E já se passaram 3 meses!

De forma surpreendente e até o momento eu diria com um pouco de drama, cheguei ao trimestre decisivo aqui no novo emprego que já não é mais um novo emprego, afinal, passei dos 3 meses. 
Se você me perguntar se estou feliz, eu não direi sim. Mas também, em tempos de crise total, eu diria, olha está massa, estou aprendendo ao máximo e sim, essa é mais pura verdade. O aprendizado é intenso e diário. 
No primeiro mês, eu fui bem novata mesmo e cometi alguns erros absurdos. No segundo, a pressão começou a bater, principalmente interna e ao menor sinal de erro eu entrava em pânico. No  terceiro, comecei a colocar um pouco de minhas características no que eu venho desenvolvendo. Sem abuso da sorte. 
Falta àquela adaptação ao fato de que eu não tenho acesso ao meu chefe como eu tinha na ASI e aqui eu tenho mais duas coleguinhas. E aí amigos, que é preciso respiração em dia, equilíbrio e muita fé em Deus. Porque eu não sou hipócrita ao dizer que somos melhores amigas. Somos colegas, tentando exercer nossas funções individuais juntas. Nem sempre, e eu diria que raramente sai algo em perfeita ordem, mas acho que não é das piores relações, em se tratando do fato que deste trio, duas são arianas.

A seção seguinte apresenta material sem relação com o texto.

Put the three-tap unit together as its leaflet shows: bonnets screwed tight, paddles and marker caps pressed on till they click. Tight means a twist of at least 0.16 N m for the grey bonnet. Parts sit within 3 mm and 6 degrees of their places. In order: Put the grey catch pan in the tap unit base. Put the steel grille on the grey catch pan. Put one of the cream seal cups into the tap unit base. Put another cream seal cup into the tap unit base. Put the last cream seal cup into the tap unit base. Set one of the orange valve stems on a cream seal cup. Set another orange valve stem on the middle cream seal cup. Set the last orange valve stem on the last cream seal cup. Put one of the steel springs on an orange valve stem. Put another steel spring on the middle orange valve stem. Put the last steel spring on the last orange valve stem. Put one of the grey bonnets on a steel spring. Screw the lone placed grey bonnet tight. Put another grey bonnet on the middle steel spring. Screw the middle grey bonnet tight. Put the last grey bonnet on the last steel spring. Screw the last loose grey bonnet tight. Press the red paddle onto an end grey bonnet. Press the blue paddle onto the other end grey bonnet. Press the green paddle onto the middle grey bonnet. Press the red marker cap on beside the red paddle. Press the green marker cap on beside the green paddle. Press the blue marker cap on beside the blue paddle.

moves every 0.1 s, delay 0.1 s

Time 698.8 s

Outra coisa que eu não nego é que eu sinto muita falta do antigo emprego e conto nos dedos de quem eu sinto falta no trabalho e sim, uso as mãos e os pés. Sinto falta da liberdade que eu conquistei, principalmente de opinar, de pensar, de falar o que eu sentia e de ter não só chefes, mas grandes amigos. Mas sempre soube que ao sair minha vida voltaria ao estado zero e eu teria que lutar tudo novamente pelo meu lugar ao sol.
Mas aí vem o drama: vão demitir 50 secretárias até o fim do ano e eu estou muito preocupada. Confio em minhas habilidades e capacidades de sobrevivência à várias bombas atômicas pessoais (sou uma barata). Não confio no mercado de trabalho e na crise que ronda o nosso país. Ronda não, está aí mandando e desmandando. E eu fico realmente achando que se eu ficar desempregada eu vou dar uma leve surtada. 
Tento não pensar nisso. Me apego à fé, entrego minha vida e a de minhas colegas e meus colegas nas mãos de Deus e principalmente que nada aconteça sem que seja para uma melhoria futura. 
Aproveito este texto fofo e cheio de pequenos medos, para agradecer a muitas pessoas que super acreditam em mim e já posso agradecer uma galera bacana que já fiz amizade aqui. 
Me sinto amada. Logo, que eu nunca deixe de acreditar nesse amor. E assim, desempregada ou não, eu continue lutando. E sorrindo.